Saturday Links: $2000 Video Ads, Slack Data Suicide, and the End of UX Design

Another week, another AI conference in San Francisco. This week, I was at the Databricks AI+Data Summit. The Databricks ecosystem is evolving rapidly, and the company released its own agent builder framework (of course), but also a new and extended version of ML Flow (ML Flow 3.0), which has been updated for GenAI model development and management. Interestingly, a lot of the notable changes centered on how to evaluate and monitor GenAI workloads. Evals are the bottleneck.

Onward with this week's links:

  • Here’s the $2,000 fully AI-generated ad that aired during the NBA Finals. You still need ideas, but with tools like Veo3, realizing them is getting incredibly easy. The scene with the eggs is genius. (Also, try filming that in real life...).
  • How we built our multi-agent research system. Interesting blog post from the Claude team on how they created research functionality based on sets of four Claude agents.
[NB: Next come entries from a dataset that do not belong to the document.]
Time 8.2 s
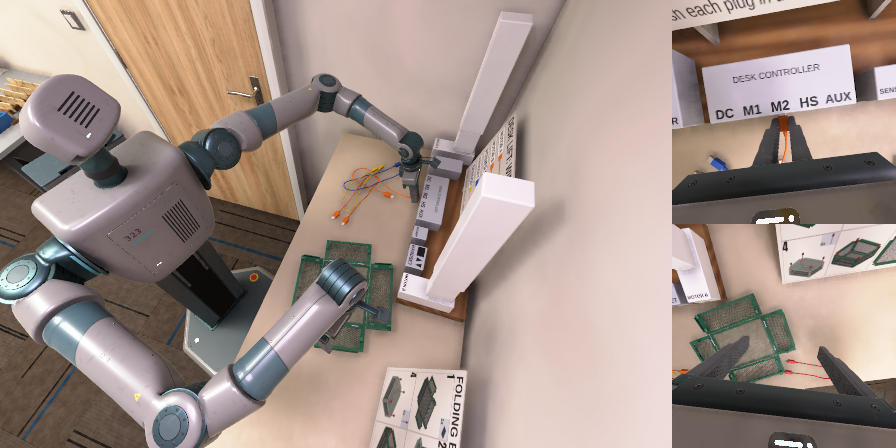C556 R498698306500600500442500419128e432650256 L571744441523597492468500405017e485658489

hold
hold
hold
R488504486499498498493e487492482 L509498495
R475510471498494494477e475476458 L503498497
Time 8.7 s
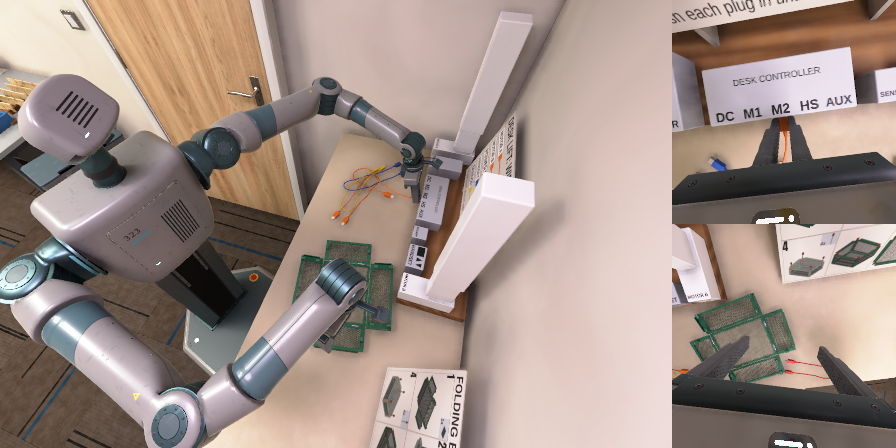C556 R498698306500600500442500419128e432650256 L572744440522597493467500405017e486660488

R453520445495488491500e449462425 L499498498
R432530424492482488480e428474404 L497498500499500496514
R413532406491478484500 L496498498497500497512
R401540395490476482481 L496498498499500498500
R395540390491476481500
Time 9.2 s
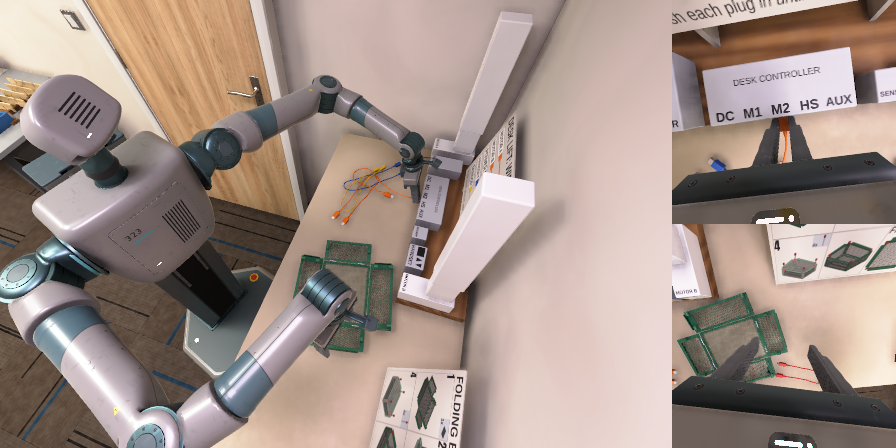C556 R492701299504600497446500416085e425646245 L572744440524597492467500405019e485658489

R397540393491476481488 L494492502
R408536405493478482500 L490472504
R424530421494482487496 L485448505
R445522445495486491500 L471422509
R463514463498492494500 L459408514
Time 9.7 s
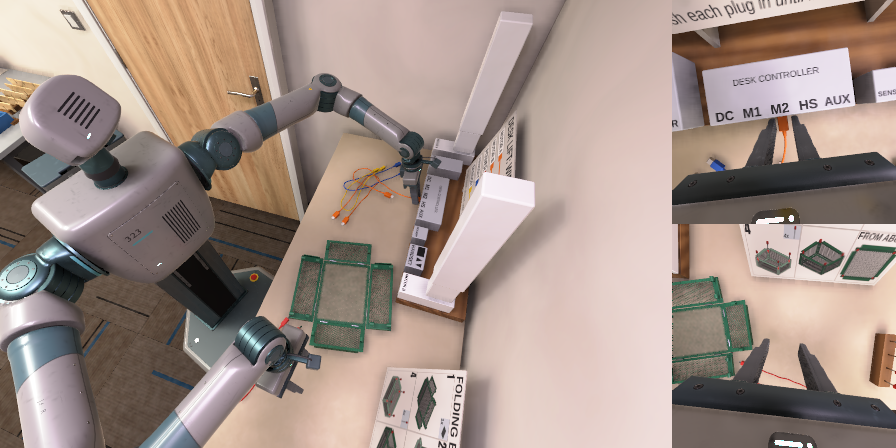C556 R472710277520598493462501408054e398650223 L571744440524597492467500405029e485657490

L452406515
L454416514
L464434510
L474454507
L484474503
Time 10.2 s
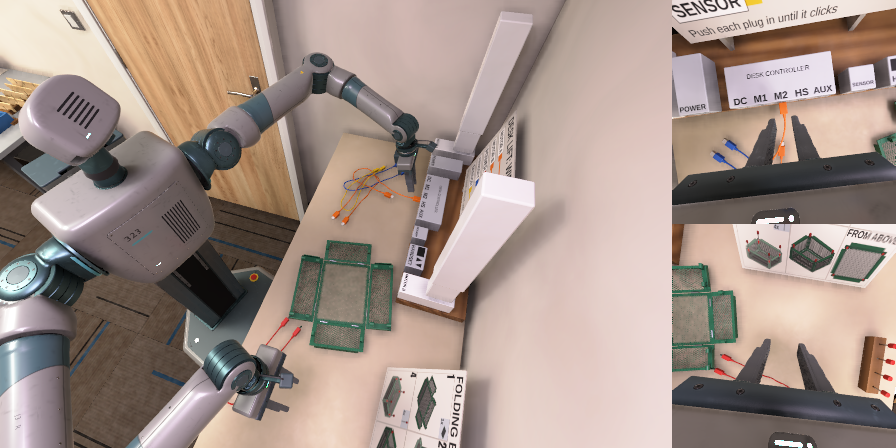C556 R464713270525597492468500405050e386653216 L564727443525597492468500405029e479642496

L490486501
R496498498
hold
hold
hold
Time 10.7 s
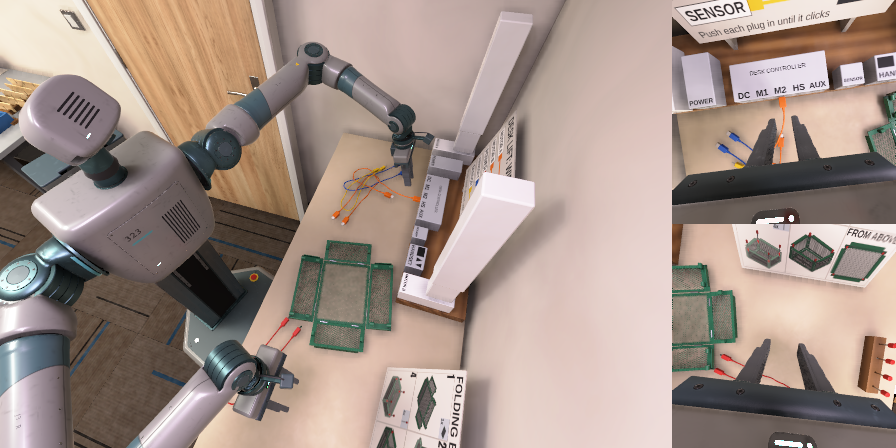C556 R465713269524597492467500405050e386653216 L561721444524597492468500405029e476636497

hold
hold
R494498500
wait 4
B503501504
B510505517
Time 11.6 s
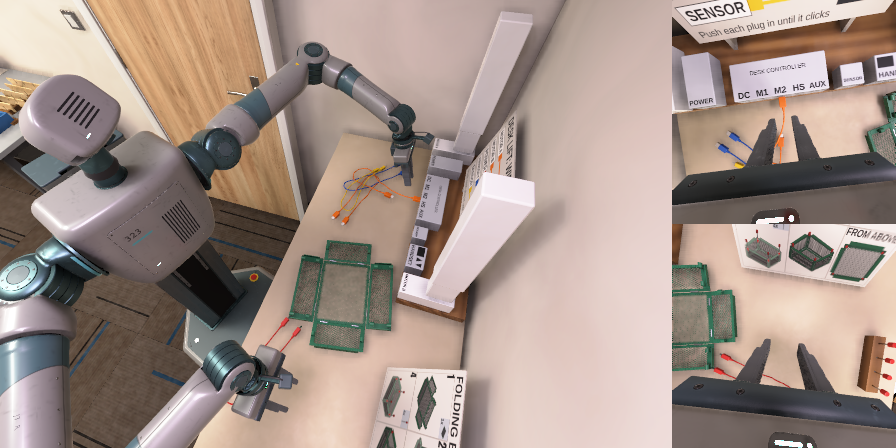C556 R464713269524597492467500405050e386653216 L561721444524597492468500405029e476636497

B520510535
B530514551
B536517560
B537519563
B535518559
It's an interesting read, though I'd contend this is more akin to multi-threading than it is multi-agents. I'm also not sure you get much multi-agent benefit until the tasks are really long-running. Probably the most interesting thing in the post is the galaxy plot of what people are using the research system for, which I include here:
Claude team scatter plot of research feature use.
  • Design Patterns for Securing LLM Agents against Prompt Injections. This is a pretty comprehensive review of approaches to stopping malicious prompt attacks on LLMs. It's being fairly widely circulated (Simon Willison has some great notes here.). The paper does include a number of useful patterns for controlling agent behaviour, but there is a fundamental conflict between the power of an AI Agent (its scope to act) and the risk of harm. There is a second axis of conflict that pairs off how smart & flexible an agent is versus its vulnerability to being tricked. The main conclusion (in my view) is that it's an extremely bad idea to put full LLM capabilities in any Agent that has any significant operational powers.
  • Salesforce blocks AI rivals from using Slack data (Reuters, The Information [Paywalled]).  Yes, they did, and in my opinion, this is a suicide move for Slack. The change prevents third-party AI tools, such as Glean, from accessing and searching Slack message data. The new rules severely rate limit non-marketplace apps, and marketplace apps are already prohibited from data export. No doubt, Salesforce's thinking behind this is that they would like their customers' data to be held primarily within Salesforce so their own AI solutions will be preferred. However, Slack customers are now prevented from extracting their own data for AI training or usage. Something which will likely be increasingly untenable. Certainly, it's likely to mean our team leaving Slack for a solution that permits us to use our own message data however we want.
  • Shopify kills UX design (Fast Company has the story and title, but the main link is to the announcement from Shopify's Chief Design Officer). The announcement states that the words UX and Content are being dropped from all job titles at the company. The argument being that all design functions have been compressed, and it is now all "product design" and "writing". There were very mixed reactions to this, but I think it's likely going to become a trend. AI makes UI/UX very fluid and configurable, and it's not clear that apps in the future will even ship with specific, rigid interfaces. They are more likely to have on-the-fly generation of interfaces based on user needs and context.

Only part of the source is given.